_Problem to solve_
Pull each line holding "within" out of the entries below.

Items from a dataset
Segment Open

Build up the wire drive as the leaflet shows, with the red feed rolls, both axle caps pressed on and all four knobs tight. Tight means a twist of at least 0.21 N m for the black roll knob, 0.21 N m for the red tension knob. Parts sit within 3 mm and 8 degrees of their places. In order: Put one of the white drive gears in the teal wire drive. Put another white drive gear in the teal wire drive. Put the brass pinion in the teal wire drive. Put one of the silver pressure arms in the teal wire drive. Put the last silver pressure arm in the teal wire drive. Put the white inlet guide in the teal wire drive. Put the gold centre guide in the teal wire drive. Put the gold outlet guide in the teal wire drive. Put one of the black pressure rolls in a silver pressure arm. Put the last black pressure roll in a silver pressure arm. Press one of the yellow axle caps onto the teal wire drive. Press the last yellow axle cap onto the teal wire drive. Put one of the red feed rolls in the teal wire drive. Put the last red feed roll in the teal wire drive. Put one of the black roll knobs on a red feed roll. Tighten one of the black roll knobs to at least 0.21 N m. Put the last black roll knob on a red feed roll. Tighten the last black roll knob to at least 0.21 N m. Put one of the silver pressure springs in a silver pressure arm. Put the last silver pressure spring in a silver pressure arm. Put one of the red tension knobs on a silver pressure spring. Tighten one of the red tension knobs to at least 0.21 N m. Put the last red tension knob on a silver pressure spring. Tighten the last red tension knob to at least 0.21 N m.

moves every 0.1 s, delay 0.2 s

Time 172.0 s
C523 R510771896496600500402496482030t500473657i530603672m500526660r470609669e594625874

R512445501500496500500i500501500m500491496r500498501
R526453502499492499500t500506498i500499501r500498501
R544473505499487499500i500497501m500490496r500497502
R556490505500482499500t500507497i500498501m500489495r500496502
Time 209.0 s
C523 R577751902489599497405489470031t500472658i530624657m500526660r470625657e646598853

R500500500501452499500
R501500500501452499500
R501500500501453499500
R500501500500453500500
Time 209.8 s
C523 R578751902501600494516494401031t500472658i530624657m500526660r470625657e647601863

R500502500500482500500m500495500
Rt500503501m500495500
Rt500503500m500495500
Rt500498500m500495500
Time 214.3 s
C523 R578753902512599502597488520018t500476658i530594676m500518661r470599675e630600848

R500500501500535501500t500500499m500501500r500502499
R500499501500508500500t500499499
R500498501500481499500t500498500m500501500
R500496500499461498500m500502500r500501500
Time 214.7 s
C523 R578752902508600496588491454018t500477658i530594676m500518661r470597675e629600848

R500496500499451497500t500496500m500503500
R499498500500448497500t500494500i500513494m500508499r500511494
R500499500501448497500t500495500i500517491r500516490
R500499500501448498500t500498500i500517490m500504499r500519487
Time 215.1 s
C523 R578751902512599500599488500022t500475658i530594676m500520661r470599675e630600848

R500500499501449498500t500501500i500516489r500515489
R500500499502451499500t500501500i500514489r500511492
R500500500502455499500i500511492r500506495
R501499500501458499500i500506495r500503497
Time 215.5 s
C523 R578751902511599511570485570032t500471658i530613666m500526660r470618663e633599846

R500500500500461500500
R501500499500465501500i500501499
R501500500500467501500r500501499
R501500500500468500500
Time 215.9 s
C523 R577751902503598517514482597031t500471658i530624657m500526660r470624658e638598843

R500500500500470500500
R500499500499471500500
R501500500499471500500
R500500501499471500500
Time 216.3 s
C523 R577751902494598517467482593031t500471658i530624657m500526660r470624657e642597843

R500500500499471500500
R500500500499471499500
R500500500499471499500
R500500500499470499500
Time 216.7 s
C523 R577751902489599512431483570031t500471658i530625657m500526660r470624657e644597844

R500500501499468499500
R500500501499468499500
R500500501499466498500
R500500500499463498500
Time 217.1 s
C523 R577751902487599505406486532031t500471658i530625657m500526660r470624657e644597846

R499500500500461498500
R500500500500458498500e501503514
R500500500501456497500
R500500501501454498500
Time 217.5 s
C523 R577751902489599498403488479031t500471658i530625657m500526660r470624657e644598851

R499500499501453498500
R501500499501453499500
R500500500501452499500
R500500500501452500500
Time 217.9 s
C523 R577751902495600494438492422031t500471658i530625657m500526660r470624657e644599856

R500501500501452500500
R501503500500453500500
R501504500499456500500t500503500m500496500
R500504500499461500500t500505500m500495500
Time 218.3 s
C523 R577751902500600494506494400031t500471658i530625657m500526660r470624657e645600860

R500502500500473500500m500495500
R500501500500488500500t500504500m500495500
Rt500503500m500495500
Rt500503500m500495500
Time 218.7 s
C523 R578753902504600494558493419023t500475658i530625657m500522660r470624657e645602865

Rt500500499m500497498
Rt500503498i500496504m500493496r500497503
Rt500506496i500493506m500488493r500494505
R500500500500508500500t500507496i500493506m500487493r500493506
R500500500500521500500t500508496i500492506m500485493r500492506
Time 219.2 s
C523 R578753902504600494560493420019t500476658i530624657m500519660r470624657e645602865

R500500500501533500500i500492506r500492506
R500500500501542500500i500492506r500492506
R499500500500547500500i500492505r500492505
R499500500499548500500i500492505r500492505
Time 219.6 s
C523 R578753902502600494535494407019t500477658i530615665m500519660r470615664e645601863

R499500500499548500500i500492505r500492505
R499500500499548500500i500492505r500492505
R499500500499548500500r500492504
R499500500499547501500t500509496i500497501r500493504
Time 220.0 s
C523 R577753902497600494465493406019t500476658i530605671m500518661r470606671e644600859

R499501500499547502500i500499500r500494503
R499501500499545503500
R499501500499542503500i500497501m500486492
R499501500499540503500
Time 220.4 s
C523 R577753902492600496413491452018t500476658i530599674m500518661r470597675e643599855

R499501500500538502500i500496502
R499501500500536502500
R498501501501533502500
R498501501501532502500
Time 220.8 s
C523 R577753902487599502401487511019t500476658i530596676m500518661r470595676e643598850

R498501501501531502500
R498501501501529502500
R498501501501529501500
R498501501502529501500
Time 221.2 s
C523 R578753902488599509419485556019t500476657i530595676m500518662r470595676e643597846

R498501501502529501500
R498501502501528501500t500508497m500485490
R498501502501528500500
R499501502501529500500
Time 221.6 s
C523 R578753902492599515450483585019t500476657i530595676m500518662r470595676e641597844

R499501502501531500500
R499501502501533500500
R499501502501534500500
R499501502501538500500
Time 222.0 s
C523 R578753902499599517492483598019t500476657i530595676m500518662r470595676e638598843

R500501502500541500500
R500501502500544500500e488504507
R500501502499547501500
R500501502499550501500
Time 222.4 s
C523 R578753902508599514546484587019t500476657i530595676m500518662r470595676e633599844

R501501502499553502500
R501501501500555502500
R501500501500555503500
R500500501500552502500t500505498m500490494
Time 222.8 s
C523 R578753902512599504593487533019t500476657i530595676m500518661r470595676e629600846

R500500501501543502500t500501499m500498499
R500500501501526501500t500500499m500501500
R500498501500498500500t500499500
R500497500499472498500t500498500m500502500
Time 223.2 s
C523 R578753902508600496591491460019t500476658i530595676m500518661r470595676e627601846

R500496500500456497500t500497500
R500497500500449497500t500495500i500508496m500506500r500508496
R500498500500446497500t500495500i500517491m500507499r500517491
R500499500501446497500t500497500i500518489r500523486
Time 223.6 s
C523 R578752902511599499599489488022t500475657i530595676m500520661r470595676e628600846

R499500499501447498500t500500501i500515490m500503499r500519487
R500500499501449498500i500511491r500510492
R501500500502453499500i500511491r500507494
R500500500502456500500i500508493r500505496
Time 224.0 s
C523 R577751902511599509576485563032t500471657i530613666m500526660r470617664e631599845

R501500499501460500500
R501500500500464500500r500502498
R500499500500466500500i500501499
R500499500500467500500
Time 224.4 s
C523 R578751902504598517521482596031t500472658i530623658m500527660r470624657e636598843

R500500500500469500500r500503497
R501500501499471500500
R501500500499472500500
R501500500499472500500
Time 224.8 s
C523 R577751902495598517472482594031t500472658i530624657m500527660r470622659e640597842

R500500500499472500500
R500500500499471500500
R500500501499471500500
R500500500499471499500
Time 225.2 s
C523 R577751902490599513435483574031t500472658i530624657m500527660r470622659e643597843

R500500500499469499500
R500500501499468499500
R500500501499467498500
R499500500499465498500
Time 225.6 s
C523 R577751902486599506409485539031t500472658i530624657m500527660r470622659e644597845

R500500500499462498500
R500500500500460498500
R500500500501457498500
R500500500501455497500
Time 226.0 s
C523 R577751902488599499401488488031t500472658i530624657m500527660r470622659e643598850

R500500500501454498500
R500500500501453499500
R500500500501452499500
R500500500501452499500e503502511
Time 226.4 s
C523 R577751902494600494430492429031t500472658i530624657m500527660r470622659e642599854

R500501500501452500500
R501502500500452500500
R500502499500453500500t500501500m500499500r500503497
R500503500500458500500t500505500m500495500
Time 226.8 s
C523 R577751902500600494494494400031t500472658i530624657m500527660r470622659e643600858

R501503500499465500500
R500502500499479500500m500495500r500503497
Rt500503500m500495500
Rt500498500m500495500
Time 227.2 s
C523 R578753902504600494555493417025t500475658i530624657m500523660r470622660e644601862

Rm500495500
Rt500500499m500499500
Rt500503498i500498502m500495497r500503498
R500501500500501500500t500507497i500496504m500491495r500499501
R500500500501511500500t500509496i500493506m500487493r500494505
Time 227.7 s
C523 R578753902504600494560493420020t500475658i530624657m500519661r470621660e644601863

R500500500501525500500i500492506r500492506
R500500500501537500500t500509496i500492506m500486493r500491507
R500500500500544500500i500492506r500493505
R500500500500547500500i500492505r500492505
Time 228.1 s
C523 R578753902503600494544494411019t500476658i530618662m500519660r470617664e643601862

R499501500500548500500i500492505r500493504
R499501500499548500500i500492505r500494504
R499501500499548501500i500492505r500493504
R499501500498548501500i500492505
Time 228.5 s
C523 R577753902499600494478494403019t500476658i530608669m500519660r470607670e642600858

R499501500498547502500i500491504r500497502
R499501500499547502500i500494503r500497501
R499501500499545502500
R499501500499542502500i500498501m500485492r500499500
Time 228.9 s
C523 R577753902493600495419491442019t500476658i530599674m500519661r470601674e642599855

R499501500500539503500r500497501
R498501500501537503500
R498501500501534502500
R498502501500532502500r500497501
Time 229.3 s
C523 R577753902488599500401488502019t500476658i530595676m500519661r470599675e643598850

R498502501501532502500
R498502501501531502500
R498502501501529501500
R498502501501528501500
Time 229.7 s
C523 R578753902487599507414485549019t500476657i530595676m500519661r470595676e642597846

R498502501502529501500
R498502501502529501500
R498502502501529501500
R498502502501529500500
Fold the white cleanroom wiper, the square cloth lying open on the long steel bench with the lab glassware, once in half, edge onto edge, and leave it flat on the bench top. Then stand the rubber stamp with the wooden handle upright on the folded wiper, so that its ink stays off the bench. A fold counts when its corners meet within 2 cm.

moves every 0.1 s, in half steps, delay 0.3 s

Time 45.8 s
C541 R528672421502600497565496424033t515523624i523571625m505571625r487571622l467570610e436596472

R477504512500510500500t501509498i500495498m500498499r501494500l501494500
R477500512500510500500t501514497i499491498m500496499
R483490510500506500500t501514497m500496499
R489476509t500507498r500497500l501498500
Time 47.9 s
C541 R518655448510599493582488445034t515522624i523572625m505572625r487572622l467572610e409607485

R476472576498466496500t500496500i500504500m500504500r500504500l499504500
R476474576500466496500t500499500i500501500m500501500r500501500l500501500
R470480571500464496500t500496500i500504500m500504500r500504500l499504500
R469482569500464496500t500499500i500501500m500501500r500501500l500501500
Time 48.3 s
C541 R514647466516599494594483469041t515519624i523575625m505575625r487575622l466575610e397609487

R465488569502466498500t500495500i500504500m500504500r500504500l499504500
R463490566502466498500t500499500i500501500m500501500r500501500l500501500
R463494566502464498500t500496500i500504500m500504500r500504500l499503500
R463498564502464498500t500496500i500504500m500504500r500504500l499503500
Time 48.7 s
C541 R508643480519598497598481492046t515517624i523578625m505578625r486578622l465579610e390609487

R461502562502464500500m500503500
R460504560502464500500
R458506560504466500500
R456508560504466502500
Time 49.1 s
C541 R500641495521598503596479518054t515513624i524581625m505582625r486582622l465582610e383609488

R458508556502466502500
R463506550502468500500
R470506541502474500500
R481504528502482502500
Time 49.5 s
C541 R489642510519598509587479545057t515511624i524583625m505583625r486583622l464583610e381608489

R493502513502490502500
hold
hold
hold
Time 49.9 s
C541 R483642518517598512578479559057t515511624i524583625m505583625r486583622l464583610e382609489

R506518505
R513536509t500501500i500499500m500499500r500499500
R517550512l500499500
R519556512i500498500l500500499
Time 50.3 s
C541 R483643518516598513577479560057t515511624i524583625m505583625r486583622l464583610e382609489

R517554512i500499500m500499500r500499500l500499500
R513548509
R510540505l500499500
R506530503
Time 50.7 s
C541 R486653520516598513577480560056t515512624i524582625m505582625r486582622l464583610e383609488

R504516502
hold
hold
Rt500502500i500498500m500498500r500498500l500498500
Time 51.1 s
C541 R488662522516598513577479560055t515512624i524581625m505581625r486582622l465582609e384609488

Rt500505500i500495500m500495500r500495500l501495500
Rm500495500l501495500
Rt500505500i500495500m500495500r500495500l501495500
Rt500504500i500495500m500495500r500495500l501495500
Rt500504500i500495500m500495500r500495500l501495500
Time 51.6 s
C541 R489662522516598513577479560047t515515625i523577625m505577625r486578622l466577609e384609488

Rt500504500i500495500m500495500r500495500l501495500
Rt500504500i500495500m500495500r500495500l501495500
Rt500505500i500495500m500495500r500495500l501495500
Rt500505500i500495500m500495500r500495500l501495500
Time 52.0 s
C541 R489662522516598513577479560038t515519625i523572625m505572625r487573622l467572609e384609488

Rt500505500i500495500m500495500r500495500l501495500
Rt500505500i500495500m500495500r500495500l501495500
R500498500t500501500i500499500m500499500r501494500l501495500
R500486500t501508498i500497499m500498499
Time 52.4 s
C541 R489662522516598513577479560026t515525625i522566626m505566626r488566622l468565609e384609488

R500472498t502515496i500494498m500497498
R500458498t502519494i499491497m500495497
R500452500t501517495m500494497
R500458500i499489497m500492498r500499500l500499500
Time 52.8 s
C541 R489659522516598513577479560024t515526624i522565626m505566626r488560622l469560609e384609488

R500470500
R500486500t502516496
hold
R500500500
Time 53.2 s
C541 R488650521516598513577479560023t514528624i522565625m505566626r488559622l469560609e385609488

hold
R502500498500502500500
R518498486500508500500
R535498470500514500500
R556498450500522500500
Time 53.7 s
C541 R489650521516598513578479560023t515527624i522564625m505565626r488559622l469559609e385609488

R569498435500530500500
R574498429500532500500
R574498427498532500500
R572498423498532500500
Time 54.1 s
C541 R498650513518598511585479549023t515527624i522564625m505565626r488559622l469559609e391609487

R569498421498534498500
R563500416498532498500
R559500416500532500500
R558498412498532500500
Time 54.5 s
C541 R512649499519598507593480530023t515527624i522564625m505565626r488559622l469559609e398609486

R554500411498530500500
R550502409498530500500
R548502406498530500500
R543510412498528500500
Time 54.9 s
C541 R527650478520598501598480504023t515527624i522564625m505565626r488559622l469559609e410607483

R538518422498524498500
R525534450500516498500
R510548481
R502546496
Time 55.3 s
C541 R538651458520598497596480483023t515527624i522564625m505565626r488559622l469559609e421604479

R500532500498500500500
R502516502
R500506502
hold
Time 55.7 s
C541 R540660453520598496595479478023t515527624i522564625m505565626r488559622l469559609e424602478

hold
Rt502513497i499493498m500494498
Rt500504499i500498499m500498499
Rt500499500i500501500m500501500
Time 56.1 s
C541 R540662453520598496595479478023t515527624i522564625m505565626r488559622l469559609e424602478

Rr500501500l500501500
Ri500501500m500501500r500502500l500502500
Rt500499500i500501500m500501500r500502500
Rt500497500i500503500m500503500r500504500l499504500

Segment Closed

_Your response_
Build up the wire drive as the leaflet shows, with the red feed rolls, both axle caps pressed on and all four knobs tight. Tight means a twist of at least 0.21 N m for the black roll knob, 0.21 N m for the red tension knob. Parts sit within 3 mm and 8 degrees of their places. In order: Put one of the white drive gears in the teal wire drive. Put another white drive gear in the teal wire drive. Put the brass pinion in the teal wire drive. Put one of the silver pressure arms in the teal wire drive. Put the last silver pressure arm in the teal wire drive. Put the white inlet guide in the teal wire drive. Put the gold centre guide in the teal wire drive. Put the gold outlet guide in the teal wire drive. Put one of the black pressure rolls in a silver pressure arm. Put the last black pressure roll in a silver pressure arm. Press one of the yellow axle caps onto the teal wire drive. Press the last yellow axle cap onto the teal wire drive. Put one of the red feed rolls in the teal wire drive. Put the last red feed roll in the teal wire drive. Put one of the black roll knobs on a red feed roll. Tighten one of the black roll knobs to at least 0.21 N m. Put the last black roll knob on a red feed roll. Tighten the last black roll knob to at least 0.21 N m. Put one of the silver pressure springs in a silver pressure arm. Put the last silver pressure spring in a silver pressure arm. Put one of the red tension knobs on a silver pressure spring. Tighten one of the red tension knobs to at least 0.21 N m. Put the last red tension knob on a silver pressure spring. Tighten the last red tension knob to at least 0.21 N m.
Fold the white cleanroom wiper, the square cloth lying open on the long steel bench with the lab glassware, once in half, edge onto edge, and leave it flat on the bench top. Then stand the rubber stamp with the wooden handle upright on the folded wiper, so that its ink stays off the bench. A fold counts when its corners meet within 2 cm.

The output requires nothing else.